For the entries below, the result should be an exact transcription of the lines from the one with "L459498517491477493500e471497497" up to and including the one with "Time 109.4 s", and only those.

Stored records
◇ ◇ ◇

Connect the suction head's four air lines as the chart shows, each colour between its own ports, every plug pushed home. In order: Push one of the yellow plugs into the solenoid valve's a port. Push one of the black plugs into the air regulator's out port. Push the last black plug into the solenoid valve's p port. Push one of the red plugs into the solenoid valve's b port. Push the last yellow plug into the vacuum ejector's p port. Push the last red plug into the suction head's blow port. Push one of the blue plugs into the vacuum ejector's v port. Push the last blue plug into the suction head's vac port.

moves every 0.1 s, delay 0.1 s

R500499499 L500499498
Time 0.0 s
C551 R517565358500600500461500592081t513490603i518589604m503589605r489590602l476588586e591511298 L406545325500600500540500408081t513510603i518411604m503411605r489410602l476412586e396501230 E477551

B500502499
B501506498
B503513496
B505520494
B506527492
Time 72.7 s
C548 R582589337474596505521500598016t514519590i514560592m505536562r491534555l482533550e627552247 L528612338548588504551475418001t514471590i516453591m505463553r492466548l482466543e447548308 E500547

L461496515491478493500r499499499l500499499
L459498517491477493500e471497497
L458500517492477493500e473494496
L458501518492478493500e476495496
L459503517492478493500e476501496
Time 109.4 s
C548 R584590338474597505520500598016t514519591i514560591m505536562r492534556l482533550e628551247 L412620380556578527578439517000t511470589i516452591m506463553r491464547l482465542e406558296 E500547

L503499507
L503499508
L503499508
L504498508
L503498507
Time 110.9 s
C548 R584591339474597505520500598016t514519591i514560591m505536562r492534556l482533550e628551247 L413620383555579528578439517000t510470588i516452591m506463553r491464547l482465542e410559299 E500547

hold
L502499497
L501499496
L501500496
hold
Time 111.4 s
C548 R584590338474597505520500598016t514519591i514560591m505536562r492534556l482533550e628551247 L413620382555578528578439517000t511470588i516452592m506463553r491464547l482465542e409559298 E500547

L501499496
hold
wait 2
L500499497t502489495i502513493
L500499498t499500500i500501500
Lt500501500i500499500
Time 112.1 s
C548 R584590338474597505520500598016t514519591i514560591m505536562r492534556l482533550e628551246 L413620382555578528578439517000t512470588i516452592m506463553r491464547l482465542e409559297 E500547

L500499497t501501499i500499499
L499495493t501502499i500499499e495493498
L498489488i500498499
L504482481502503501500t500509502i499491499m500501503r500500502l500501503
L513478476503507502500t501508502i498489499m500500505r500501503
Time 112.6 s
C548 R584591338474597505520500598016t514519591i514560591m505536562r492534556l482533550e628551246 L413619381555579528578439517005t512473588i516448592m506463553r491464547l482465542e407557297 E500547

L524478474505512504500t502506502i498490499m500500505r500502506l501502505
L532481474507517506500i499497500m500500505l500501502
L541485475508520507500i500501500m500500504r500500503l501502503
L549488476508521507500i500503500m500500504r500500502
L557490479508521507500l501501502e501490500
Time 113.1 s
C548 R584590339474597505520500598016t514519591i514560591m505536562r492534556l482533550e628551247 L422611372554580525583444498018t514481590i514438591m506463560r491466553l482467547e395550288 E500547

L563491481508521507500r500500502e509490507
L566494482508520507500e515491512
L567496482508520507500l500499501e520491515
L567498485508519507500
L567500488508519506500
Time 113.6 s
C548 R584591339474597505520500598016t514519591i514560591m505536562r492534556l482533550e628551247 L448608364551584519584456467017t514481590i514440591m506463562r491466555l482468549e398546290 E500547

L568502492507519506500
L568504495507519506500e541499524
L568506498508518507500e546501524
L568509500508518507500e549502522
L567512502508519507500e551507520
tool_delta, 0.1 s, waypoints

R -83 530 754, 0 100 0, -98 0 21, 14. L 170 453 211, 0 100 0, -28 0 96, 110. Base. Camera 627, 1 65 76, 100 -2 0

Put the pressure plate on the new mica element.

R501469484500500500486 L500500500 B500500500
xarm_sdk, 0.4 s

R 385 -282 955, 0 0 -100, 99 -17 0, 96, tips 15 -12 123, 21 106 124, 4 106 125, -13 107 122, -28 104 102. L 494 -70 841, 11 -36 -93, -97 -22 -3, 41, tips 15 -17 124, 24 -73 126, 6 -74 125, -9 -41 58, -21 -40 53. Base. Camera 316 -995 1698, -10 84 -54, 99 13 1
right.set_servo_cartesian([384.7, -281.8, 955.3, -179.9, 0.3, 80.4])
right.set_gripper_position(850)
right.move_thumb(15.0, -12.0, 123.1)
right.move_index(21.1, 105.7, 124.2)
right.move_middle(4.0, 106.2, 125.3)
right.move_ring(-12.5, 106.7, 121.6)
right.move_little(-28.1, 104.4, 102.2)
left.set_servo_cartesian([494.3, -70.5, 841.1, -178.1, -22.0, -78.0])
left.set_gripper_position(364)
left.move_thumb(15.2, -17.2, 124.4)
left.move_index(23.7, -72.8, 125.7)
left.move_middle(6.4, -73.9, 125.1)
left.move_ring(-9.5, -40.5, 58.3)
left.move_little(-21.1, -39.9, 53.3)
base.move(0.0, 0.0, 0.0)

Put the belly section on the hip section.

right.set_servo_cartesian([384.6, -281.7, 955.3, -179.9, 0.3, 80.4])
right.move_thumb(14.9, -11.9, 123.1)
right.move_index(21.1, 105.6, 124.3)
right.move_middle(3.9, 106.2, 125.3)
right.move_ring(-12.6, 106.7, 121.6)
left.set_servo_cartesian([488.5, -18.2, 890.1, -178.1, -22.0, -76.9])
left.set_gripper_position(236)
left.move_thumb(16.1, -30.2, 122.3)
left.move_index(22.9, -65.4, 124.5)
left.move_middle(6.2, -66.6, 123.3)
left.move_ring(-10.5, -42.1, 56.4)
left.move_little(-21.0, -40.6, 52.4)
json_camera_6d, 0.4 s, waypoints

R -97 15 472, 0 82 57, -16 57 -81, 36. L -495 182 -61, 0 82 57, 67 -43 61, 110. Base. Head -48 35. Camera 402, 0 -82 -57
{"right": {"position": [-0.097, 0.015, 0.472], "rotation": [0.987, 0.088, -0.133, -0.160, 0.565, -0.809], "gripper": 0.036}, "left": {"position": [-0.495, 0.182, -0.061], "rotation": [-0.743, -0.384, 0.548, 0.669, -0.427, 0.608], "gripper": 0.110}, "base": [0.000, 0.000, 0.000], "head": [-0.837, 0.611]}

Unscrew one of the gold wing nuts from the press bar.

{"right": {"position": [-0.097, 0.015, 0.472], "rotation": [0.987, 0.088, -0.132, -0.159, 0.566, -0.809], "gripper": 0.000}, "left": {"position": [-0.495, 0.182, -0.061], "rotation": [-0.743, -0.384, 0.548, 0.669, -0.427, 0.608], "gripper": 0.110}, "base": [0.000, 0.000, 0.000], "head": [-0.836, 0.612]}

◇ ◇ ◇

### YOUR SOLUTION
L459498517491477493500e471497497
L458500517492477493500e473494496
L458501518492478493500e476495496
L459503517492478493500e476501496
Time 109.4 s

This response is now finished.